= James Bell (geographical writer) =

James Bell (1769 – 3 May 1833) was a Scottish geographical author.

==Biography==
He was born in Jedburgh in 1769. At the age of eight he went to Glasgow, where his father, the Rev. Thomas Bell, was appointed, in 1777, minister of Dovehill Chapel. A sickly child, he managed to acquire an education. His first employment was as a weaver, serving an apprenticeship. In 1790 he went into trade on his own account, as a manufacturer of cotton goods. In the mercantile depression of 1793, he gave up his business, and for some years was as a warper in the warehouses of manufacturers. His father gave him a small annuity which allowed him to study.

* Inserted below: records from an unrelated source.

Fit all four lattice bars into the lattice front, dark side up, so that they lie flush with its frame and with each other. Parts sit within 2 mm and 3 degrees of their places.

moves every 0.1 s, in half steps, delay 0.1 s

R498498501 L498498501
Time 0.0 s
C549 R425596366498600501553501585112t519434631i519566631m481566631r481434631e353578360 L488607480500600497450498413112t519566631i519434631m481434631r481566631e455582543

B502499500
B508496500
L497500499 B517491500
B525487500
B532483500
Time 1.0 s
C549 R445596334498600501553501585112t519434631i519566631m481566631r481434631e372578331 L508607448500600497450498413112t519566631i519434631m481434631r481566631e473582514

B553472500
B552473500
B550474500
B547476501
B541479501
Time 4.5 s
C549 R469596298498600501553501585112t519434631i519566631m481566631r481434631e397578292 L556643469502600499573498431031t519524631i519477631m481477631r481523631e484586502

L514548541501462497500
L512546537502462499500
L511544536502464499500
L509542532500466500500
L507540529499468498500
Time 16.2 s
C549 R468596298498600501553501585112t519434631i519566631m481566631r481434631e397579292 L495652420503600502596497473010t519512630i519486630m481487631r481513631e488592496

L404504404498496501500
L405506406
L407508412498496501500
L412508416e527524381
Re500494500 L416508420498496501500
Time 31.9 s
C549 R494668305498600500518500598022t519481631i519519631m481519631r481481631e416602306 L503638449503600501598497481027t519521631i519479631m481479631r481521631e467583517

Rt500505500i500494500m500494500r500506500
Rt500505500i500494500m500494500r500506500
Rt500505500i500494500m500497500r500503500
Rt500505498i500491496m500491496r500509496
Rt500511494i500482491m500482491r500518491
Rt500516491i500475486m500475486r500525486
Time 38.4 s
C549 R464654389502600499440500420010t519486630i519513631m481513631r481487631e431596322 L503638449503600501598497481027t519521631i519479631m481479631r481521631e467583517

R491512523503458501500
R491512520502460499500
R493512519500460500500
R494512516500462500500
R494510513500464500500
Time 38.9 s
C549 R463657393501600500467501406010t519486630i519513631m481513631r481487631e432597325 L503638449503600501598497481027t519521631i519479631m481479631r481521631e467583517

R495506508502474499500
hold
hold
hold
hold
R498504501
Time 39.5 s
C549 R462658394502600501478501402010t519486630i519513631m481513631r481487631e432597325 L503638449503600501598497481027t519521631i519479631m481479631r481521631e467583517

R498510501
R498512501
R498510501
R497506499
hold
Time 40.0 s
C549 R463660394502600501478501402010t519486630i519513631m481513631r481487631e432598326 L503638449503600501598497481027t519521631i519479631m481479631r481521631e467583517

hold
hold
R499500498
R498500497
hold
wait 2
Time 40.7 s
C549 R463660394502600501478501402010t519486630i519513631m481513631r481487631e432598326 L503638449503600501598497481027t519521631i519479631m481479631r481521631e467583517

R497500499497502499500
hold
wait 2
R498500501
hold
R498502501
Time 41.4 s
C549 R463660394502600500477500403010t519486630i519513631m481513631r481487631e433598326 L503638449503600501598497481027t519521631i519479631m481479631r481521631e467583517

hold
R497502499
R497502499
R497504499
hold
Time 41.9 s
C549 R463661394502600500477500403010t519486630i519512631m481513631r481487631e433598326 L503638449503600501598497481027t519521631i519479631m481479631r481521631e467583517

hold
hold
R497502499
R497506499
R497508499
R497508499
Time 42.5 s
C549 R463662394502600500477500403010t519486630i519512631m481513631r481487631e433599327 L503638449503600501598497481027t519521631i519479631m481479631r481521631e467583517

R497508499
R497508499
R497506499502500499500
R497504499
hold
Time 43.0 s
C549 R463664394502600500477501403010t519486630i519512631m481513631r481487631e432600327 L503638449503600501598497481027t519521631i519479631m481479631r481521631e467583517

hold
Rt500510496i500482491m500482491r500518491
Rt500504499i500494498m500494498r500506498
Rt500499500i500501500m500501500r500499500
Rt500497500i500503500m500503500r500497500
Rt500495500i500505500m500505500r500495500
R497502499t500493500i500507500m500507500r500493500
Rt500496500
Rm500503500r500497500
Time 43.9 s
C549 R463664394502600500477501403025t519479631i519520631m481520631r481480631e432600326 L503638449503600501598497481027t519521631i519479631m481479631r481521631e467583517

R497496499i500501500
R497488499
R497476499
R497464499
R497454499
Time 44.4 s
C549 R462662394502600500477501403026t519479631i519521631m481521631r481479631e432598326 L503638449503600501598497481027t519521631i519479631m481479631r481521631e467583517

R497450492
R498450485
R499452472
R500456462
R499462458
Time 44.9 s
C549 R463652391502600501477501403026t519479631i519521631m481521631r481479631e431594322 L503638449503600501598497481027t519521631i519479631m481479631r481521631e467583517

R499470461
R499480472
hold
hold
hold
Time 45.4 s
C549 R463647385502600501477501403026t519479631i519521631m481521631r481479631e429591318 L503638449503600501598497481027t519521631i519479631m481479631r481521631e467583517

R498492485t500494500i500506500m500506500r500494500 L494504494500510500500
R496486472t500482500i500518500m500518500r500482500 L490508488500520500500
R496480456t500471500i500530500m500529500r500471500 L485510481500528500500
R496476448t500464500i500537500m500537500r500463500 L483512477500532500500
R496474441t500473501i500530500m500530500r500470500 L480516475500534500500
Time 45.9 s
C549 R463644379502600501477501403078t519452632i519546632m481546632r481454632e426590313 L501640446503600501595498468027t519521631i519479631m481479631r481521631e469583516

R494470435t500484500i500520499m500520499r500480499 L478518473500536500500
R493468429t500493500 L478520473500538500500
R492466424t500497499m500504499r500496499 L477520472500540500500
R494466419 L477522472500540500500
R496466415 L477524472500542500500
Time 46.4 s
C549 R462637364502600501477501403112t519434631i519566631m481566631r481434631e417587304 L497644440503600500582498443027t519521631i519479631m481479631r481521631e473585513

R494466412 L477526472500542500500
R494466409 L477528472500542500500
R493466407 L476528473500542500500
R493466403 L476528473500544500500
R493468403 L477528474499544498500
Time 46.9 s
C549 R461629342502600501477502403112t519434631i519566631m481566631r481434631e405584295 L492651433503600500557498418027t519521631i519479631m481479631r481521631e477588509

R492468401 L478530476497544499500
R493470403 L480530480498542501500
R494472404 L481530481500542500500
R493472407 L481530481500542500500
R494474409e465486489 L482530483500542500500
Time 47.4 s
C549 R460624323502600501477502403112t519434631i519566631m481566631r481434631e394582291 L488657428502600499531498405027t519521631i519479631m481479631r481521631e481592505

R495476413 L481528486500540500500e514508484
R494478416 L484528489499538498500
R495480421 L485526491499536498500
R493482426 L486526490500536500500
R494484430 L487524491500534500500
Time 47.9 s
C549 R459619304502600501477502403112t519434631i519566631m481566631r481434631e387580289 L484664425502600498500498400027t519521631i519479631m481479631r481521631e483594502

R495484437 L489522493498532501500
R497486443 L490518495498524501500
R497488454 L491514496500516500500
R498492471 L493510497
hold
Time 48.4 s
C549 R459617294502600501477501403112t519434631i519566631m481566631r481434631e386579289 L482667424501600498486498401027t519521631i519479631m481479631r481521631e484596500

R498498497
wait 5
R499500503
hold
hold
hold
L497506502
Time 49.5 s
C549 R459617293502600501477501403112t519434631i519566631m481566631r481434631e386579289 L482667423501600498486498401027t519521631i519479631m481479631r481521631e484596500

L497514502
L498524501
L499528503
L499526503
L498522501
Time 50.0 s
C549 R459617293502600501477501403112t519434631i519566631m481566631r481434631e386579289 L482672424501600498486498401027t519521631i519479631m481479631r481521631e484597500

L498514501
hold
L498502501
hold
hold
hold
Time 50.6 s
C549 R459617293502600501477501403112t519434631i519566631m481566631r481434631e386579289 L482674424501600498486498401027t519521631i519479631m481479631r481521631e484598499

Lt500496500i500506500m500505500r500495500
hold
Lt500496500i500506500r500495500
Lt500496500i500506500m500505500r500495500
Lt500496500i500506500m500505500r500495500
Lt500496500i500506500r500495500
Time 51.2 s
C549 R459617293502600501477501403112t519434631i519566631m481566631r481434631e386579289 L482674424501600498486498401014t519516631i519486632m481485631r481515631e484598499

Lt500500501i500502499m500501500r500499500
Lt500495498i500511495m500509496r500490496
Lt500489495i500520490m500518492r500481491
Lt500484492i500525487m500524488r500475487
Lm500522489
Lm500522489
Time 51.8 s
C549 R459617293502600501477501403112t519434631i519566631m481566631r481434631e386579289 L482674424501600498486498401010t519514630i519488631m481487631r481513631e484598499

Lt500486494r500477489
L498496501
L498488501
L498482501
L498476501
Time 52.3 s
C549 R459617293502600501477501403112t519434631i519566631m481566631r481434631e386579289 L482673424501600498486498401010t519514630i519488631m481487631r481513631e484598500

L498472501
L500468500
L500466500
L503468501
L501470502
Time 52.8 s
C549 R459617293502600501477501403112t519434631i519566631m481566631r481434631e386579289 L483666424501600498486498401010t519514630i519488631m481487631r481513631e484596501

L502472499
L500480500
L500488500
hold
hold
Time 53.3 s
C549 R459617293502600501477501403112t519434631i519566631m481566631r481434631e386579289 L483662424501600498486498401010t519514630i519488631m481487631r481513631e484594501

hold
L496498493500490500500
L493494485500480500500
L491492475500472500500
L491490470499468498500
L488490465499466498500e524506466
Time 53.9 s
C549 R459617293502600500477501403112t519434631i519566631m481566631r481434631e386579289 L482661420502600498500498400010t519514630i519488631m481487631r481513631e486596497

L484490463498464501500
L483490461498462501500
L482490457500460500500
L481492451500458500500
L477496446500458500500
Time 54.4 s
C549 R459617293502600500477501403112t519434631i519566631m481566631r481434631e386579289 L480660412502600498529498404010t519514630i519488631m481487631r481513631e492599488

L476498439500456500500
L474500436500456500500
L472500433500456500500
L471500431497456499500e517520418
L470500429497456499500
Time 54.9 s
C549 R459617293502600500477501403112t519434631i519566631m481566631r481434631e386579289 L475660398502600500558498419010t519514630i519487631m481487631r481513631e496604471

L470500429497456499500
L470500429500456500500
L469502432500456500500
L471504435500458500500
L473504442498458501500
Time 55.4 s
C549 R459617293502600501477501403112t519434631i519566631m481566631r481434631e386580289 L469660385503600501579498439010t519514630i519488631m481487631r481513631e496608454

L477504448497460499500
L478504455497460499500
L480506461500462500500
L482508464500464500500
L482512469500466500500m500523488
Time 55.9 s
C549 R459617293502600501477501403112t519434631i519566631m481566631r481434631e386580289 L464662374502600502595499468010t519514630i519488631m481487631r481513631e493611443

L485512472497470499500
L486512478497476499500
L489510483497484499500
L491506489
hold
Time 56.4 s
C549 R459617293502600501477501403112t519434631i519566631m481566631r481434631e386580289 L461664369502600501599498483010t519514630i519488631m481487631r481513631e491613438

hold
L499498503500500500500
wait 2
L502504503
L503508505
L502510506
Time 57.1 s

About 1806 he began to earn a livelihood as tutor in Greek and Latin to university students. Subject to attacks of asthma to which he had always been subject, he left Glasgow about ten or twelve years before his death and retired into the country, living in a cottage at Campsie, Stirlingshire, twelve miles north of Glasgow. There he died on 3 May 1833, and was buried.

==Works==
Bell first published about 1815, when he contributed chapters to the Glasgow Geography, a popular work published by Khull, Blackie, & Co. In 1824 he wrote An Examination of the various Opinions that have been held respecting the Sources of the Ganges and the Correctness of the Lama's Map of Thibet. It was published as Article 2 in Critical Researches in Philology and Geography, an anonymous volume, the joint work of James Bell and a young student John Bell (no relation). He was then given the task of preparing and editing an unabridged edition of Charles Rollin's Ancient History, Glasgow, 1828, 3 vols. The notes, with the life of the author by Bell, made its reputation. It was followed by his System of Geography, Popular and Scientific, Glasgow, 1830, 6 vols. The chapters on the history of geography contained in the third volume of Rollin and in the sixth volume of his 'System of Geography' were followed by other authors. Posthumous was A Comprehensive Gazetteer of England and Wales, Glasgow 1836, 4 vols. had a section on the cartography of England and Wales, compiled mainly from Richard Gough's British Topography.

Bell's way of working was at issue in a later court case brought by Samuel Lewis against Archibald Fullarton.